A Doctor/Patient Relationship Existed at the Time of the Malpractice

Before any medical malpractice case can move forward, the injury victim must provide evidence that a doctor/patient relationship was in place at the time of the injury. In other words, if your neighbor is a doctor and you tell him that you have an upset stomach at the neighborhood block party, and the next day your appendix bursts, you cannot sue your neighbor for malpractice because you were not his patient at the time the injury occurred. Even if the neighbor handed you an antacid for your upset stomach, no doctor/patient relationship was in place at the time, so it wasn’t that doctor’s duty to treat you as a patient.

Once you agree to a doctor/patient relationship by arriving at an emergency facility, scheduling an appointment with a doctor, or undergoing care at a hospital or clinic, a doctor/patient relationship exists. This is provable through medical records, invoices, and receipts.

The Doctor Owed a Special Duty of Care to the Patient

Once a doctor/patient relationship is established, the medical provider owes the patient a duty to treat them at the industry-accepted level of care. The key to proving that this didn’t occur in a malpractice case is to consult with other doctors in the field to determine what another, reasonable doctor would have done in the same circumstances.

The Doctor or Provider Breached Their Duty of Care

If the doctor breached their special duty of care to the patient by negligence or medical error, they are liable for damages. There are many examples of breaches of duty in malpractice claims, including:

  • Misdiagnosis
  • Delayed diagnosis
  • Missed diagnosis
  • Medication mistakes
  • Anesthesia errors
  • Failure to gain informed consent
  • Wrong patient/ wrong side/ wrong-site surgeries
  • Medical implement left behind during surgery

The Breach of Duty Directly Caused the Patient’s Injury

Courts sometimes dismiss medical malpractice cases because there is no evidence of causation.
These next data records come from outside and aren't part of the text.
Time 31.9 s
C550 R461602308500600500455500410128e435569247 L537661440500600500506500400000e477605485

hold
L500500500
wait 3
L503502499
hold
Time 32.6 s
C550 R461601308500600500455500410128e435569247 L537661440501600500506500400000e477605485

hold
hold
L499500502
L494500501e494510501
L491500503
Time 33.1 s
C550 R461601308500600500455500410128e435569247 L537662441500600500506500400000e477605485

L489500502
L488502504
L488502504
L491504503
For example, if you become ill the day after a podiatrist removes a plantar wart from your foot, you’d have to provide medical expert testimony and other evidence to prove that the wart removal directly caused your illness.
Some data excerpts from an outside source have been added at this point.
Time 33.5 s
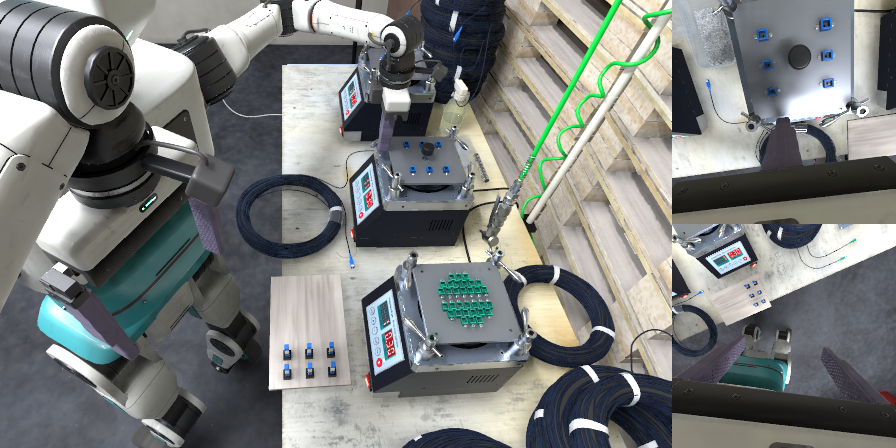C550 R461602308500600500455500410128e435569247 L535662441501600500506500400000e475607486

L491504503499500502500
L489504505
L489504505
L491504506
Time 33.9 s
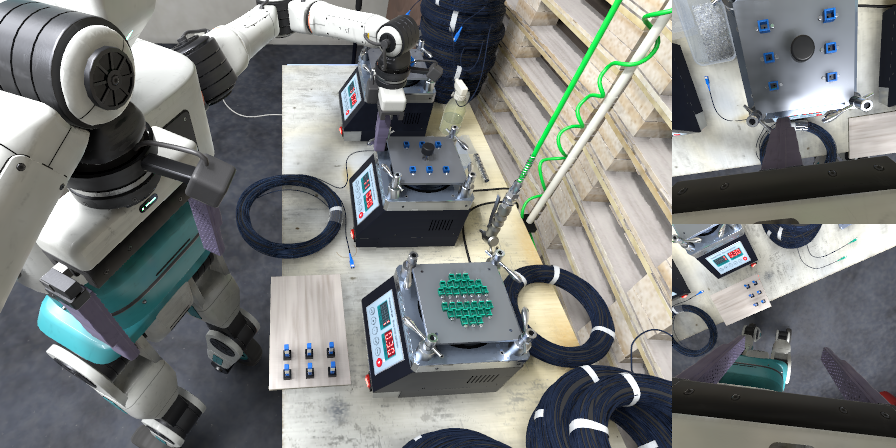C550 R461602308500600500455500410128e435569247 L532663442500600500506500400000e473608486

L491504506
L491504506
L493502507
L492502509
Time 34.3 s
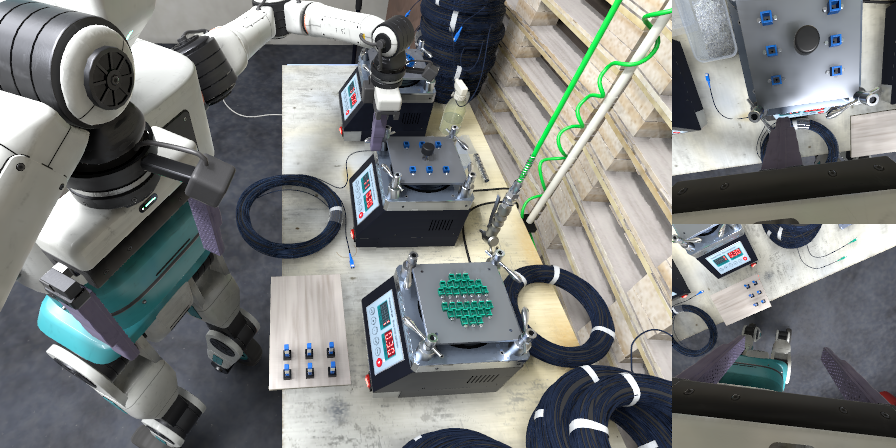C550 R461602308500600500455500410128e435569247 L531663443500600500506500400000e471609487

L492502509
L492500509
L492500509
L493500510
When evidence shows that a doctor’s breach of duty directly caused the injury, the doctor is liable for damages. An example is a doctor who fails to obtain a medical history on a patient and then prescribes the patient a medication that’s previously caused them a reaction. If the patient then suffers a severe anaphylaxis reaction resulting in a lack of oxygen to the brain and mild cognitive impairment, the doctor’s breach of duty directly causes the injury.

The Patient Suffered Damages Due to the Injury

Before a patient can file a claim for compensation for damages against a doctor, they have to provide sufficient evidence that they suffered damages from the injury. Damages in medical malpractice claims typically include:

  • Past and future medical costs related to the injury
  • Lost income
  • Diminished earning capacity if the injury caused a disability
  • Pain and suffering compensation

In some cases, damages could include other non-economic dames like disfigurement compensation, loss of limb, or loss of enjoyment of life.

Proving that the victim of medical malpractice suffered damages requires producing evidence like medical reports, medical payment receipts, employer statements, and medical expert testimony about the impacts of the injury on the victim’s daily life.

A successful claim for damages results in compensation issued directly from a doctor’s medical malpractice insurance, not from the doctor’s personal funds.